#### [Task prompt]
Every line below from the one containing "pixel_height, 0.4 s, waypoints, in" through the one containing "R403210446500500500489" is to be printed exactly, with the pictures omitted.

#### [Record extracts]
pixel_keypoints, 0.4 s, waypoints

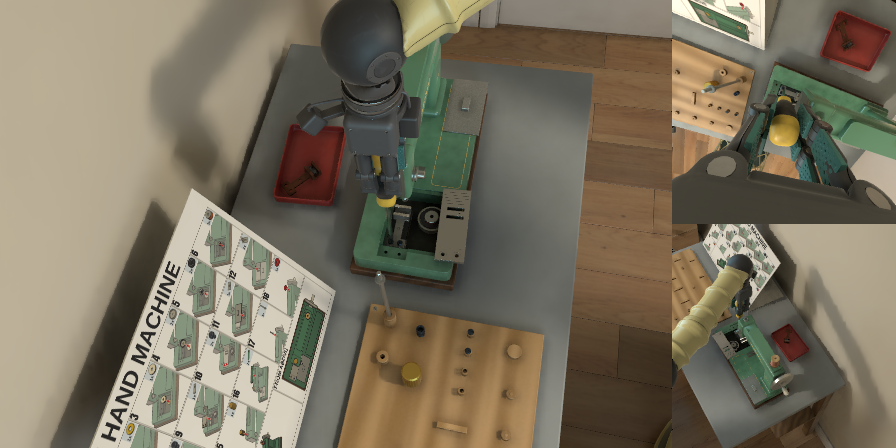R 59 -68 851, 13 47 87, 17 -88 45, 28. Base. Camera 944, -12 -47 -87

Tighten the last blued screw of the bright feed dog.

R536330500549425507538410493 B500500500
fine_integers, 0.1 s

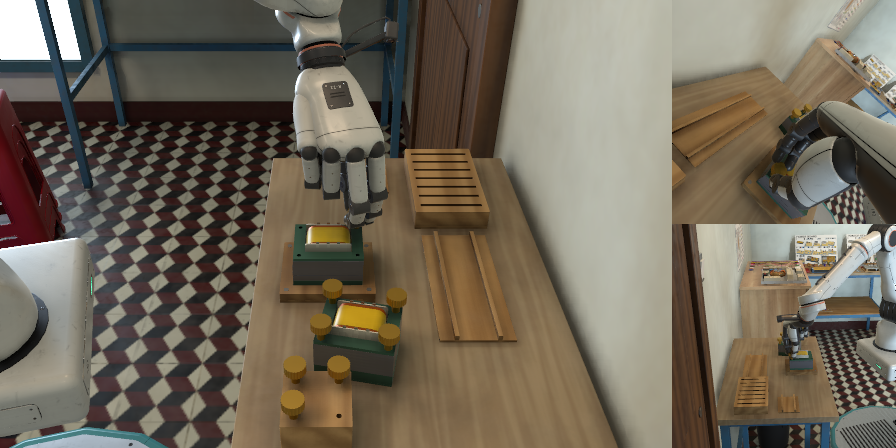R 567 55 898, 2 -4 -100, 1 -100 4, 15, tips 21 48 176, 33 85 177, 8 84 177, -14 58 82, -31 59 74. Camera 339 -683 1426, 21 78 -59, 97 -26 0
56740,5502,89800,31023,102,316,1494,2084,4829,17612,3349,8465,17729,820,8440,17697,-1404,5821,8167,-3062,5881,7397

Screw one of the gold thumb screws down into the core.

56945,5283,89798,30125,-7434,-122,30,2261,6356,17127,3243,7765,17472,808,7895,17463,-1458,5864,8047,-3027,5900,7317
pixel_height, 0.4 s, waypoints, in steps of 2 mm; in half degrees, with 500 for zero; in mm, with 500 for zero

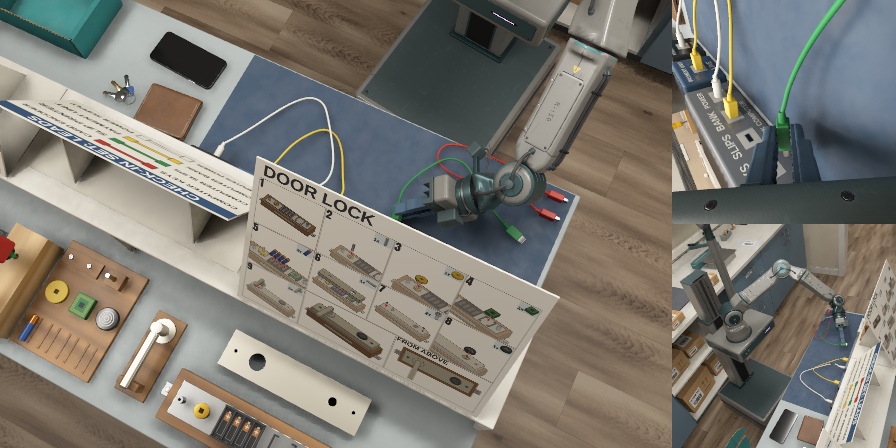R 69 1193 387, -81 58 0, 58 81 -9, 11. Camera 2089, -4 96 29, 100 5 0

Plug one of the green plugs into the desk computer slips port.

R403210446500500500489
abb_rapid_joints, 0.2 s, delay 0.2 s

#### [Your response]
pixel_height, 0.4 s, waypoints, in steps of 2 mm; in half degrees, with 500 for zero; in mm, with 500 for zero

R 69 1193 387, -81 58 0, 58 81 -9, 11. Camera 2089, -4 96 29, 100 5 0

Plug one of the green plugs into the desk computer slips port.

R403210446500500500489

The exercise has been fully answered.